As recomendações atuais são tratar pequenos abcessos com incisão e drenagem e sem antibióticos. Um resumo na conferência IDWeek sugere que o tratamento com TMP-SMX também oferece benefício adicional.
A nota final desconcertante neste relatório é que os autores utilizaram um curso de terapia de 10 dias. A tendência é tentar limitar a exposição a antibióticos, mesmo para infecções mais graves como a pneumonia. Para a celulite, as diretrizes da IDSA recomendam um tratamento de 5 dias; muitos médicos estenderiam esse tratamento para 7 dias, mas poucos o fariam por mais tempo. O Dr. Loren Miller, o autor principal do estudo, disse-me que os pediatras insistiram no curso de 10 dias. Eu espero que tal pesquisa de opinião não seja o único motivo para uma mudança na prática.

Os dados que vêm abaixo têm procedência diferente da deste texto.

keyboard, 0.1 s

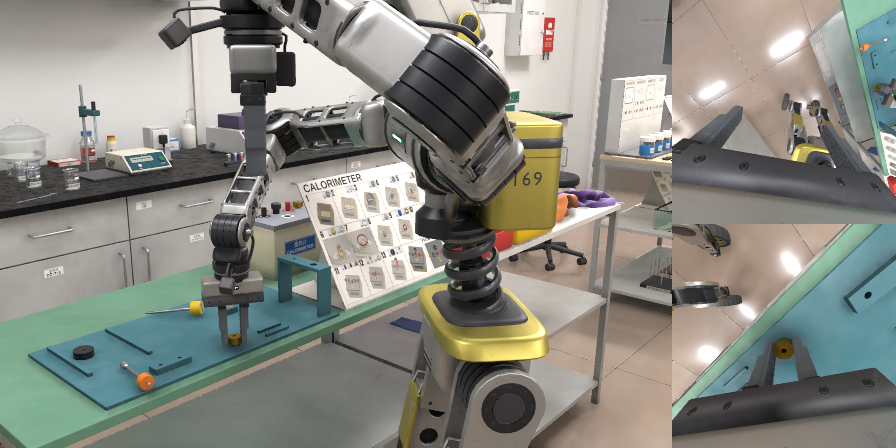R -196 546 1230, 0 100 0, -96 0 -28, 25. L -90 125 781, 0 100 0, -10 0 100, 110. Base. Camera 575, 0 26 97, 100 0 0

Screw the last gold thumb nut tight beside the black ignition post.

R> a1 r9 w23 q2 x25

Eu concordo com o editorial que acompanha o estudo de que a celulite não purulenta é melhor tratada com um beta-lactam. Não há necessidade demonstrada de usar TMP-SMX ou clindamicina para celulite sem complicações, e devem ser reservados para abcessos ou feridas drenantes com alta probabilidade de MRSA, ou infecção comprovada por cultura. Os autores já observaram uma taxa de 12% de resistência à clindamicina. É provável que o aumento do uso não essencial aumente essa taxa.
O novo estudo acrescenta novidades importantes – e surpreendentes – que qualquer um desses medicamentos funciona bem para infecções cutâneas não complicadas. Entretanto, não deve ser uma mudança de jogo em relação às recomendações atuais.